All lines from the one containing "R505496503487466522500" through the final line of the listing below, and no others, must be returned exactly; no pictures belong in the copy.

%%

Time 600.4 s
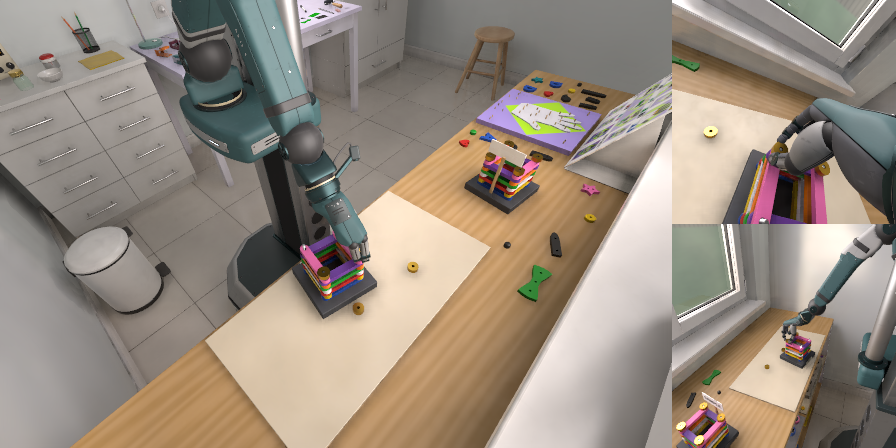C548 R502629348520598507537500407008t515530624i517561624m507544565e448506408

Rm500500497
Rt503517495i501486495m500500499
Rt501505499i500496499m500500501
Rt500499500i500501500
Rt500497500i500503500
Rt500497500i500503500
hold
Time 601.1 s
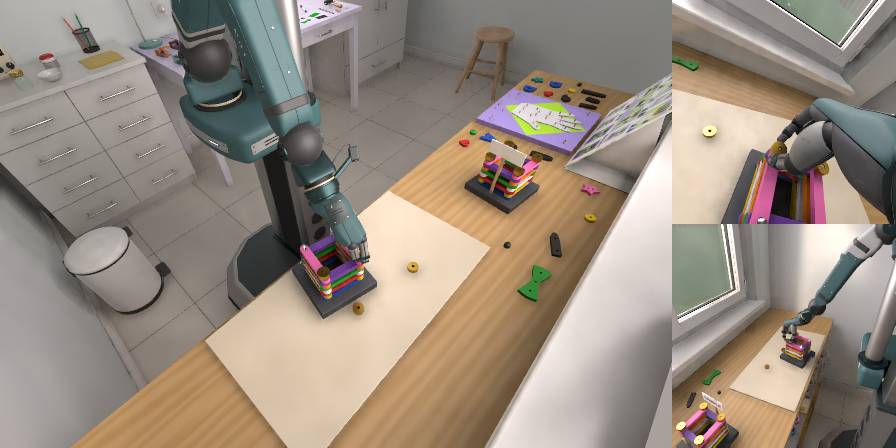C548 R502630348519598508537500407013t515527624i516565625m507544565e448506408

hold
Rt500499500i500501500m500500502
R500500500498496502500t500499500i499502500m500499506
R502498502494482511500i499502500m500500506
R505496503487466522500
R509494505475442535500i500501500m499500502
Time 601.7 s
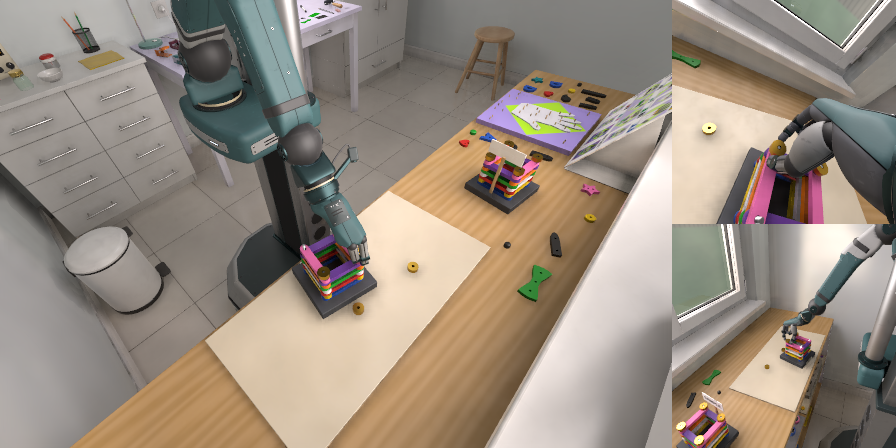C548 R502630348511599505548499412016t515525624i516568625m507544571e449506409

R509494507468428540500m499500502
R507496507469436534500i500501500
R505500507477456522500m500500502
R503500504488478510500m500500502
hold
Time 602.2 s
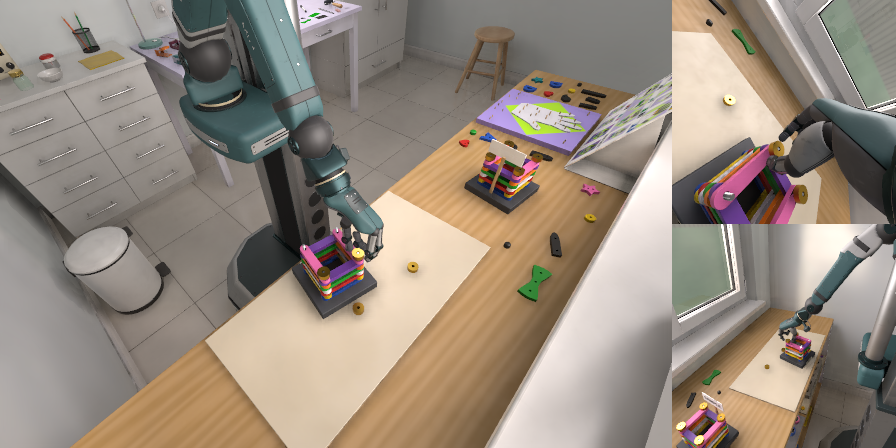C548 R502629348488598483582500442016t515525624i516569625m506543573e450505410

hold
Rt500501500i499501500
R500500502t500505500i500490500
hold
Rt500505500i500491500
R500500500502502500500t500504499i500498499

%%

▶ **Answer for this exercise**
R505496503487466522500
R509494505475442535500i500501500m499500502
Time 601.7 s
C548 R502630348511599505548499412016t515525624i516568625m507544571e449506409

R509494507468428540500m499500502
R507496507469436534500i500501500
R505500507477456522500m500500502
R503500504488478510500m500500502
hold
Time 602.2 s
C548 R502629348488598483582500442016t515525624i516569625m506543573e450505410

hold
Rt500501500i499501500
R500500502t500505500i500490500
hold
Rt500505500i500491500
R500500500502502500500t500504499i500498499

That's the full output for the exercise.